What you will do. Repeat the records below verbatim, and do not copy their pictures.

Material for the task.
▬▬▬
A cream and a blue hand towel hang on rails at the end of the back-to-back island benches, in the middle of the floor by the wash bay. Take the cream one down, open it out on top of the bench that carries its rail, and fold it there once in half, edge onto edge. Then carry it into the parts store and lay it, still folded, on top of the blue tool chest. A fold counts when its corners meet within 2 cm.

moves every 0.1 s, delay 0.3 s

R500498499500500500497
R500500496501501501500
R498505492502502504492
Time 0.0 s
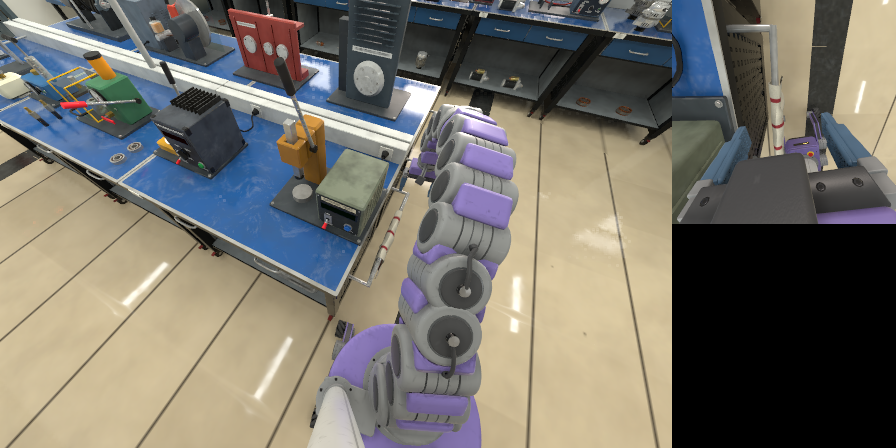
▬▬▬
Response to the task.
A cream and a blue hand towel hang on rails at the end of the back-to-back island benches, in the middle of the floor by the wash bay. Take the cream one down, open it out on top of the bench that carries its rail, and fold it there once in half, edge onto edge. Then carry it into the parts store and lay it, still folded, on top of the blue tool chest. A fold counts when its corners meet within 2 cm.

moves every 0.1 s, delay 0.3 s

R500498499500500500497
R500500496501501501500
R498505492502502504492
Time 0.0 s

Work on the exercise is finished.